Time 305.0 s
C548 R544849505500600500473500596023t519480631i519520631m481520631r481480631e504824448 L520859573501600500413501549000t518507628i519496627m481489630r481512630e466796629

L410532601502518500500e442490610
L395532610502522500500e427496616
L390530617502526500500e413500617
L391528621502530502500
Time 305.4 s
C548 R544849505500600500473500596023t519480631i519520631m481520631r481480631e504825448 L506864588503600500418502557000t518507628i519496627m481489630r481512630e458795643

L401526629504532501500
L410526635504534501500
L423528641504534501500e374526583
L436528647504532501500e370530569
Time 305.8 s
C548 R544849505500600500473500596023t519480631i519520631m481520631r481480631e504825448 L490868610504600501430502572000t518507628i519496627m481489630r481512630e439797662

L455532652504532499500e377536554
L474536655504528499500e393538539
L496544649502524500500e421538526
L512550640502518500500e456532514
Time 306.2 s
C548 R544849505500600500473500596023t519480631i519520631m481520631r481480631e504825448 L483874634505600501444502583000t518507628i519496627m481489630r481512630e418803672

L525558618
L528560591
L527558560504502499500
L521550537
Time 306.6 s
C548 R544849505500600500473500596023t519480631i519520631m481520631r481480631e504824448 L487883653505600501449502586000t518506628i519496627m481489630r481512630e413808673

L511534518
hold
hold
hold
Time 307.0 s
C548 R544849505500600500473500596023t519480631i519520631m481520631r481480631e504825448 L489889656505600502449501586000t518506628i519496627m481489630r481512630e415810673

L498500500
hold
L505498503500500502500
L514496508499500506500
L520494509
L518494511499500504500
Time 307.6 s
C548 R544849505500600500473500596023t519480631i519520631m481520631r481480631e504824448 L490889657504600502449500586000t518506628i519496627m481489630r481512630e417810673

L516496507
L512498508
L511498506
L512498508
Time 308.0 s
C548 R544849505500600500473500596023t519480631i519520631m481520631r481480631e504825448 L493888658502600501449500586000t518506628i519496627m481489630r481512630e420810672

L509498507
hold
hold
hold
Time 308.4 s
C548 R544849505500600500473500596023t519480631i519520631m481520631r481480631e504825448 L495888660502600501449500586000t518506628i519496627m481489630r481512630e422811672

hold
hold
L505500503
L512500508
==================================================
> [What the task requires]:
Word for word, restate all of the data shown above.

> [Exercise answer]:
Time 305.0 s
C548 R544849505500600500473500596023t519480631i519520631m481520631r481480631e504824448 L520859573501600500413501549000t518507628i519496627m481489630r481512630e466796629

L410532601502518500500e442490610
L395532610502522500500e427496616
L390530617502526500500e413500617
L391528621502530502500
Time 305.4 s
C548 R544849505500600500473500596023t519480631i519520631m481520631r481480631e504825448 L506864588503600500418502557000t518507628i519496627m481489630r481512630e458795643

L401526629504532501500
L410526635504534501500
L423528641504534501500e374526583
L436528647504532501500e370530569
Time 305.8 s
C548 R544849505500600500473500596023t519480631i519520631m481520631r481480631e504825448 L490868610504600501430502572000t518507628i519496627m481489630r481512630e439797662

L455532652504532499500e377536554
L474536655504528499500e393538539
L496544649502524500500e421538526
L512550640502518500500e456532514
Time 306.2 s
C548 R544849505500600500473500596023t519480631i519520631m481520631r481480631e504825448 L483874634505600501444502583000t518507628i519496627m481489630r481512630e418803672

L525558618
L528560591
L527558560504502499500
L521550537
Time 306.6 s
C548 R544849505500600500473500596023t519480631i519520631m481520631r481480631e504824448 L487883653505600501449502586000t518506628i519496627m481489630r481512630e413808673

L511534518
hold
hold
hold
Time 307.0 s
C548 R544849505500600500473500596023t519480631i519520631m481520631r481480631e504825448 L489889656505600502449501586000t518506628i519496627m481489630r481512630e415810673

L498500500
hold
L505498503500500502500
L514496508499500506500
L520494509
L518494511499500504500
Time 307.6 s
C548 R544849505500600500473500596023t519480631i519520631m481520631r481480631e504824448 L490889657504600502449500586000t518506628i519496627m481489630r481512630e417810673

L516496507
L512498508
L511498506
L512498508
Time 308.0 s
C548 R544849505500600500473500596023t519480631i519520631m481520631r481480631e504825448 L493888658502600501449500586000t518506628i519496627m481489630r481512630e420810672

L509498507
hold
hold
hold
Time 308.4 s
C548 R544849505500600500473500596023t519480631i519520631m481520631r481480631e504825448 L495888660502600501449500586000t518506628i519496627m481489630r481512630e422811672

hold
hold
L505500503
L512500508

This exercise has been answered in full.